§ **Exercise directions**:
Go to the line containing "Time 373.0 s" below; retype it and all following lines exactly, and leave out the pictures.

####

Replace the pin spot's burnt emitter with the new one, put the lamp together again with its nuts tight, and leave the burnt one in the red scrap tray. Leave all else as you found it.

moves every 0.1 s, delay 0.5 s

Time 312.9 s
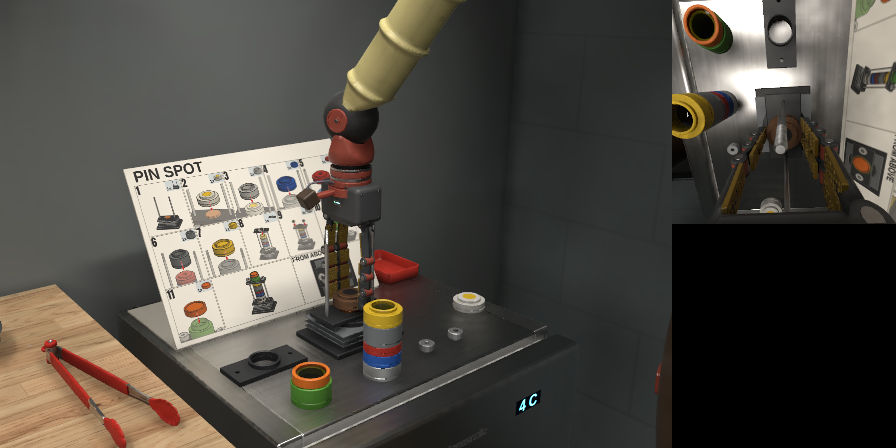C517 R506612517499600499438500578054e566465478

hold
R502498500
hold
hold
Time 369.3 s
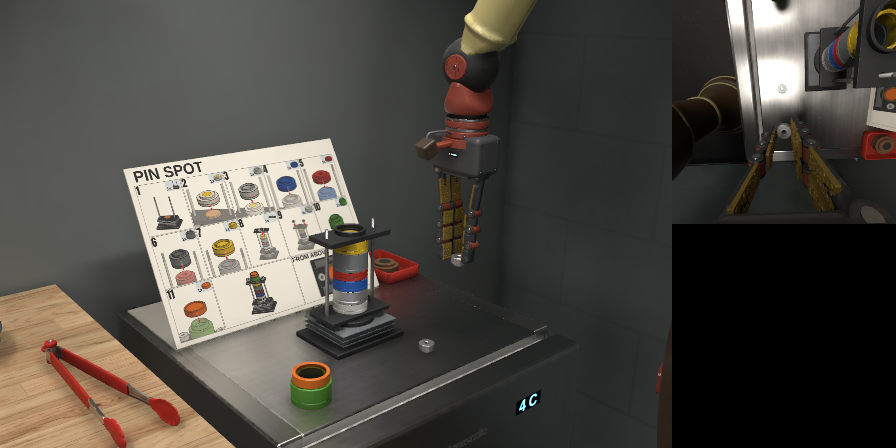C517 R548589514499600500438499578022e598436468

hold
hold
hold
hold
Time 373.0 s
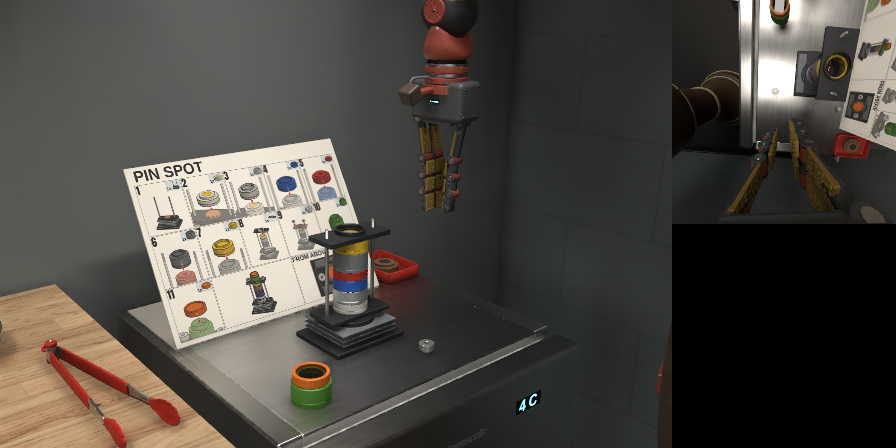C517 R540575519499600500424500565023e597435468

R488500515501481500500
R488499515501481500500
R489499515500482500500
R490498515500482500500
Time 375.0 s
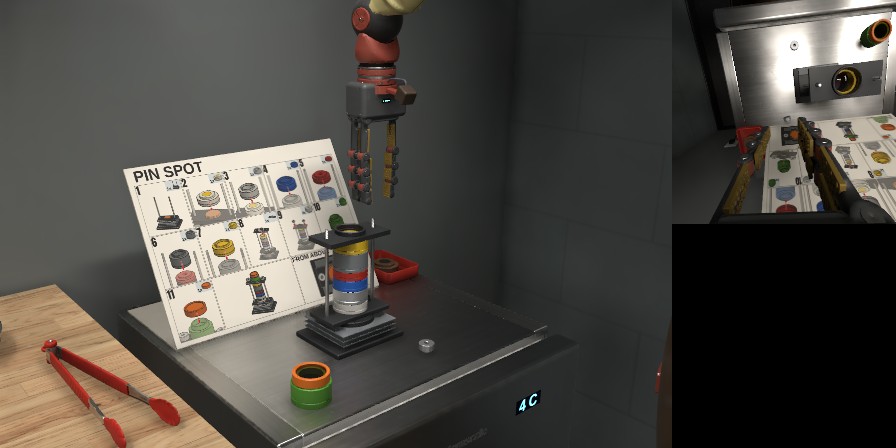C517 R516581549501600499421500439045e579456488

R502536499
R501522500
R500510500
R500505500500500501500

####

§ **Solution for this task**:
Time 373.0 s
C517 R540575519499600500424500565023e597435468

R488500515501481500500
R488499515501481500500
R489499515500482500500
R490498515500482500500
Time 375.0 s
C517 R516581549501600499421500439045e579456488

R502536499
R501522500
R500510500
R500505500500500501500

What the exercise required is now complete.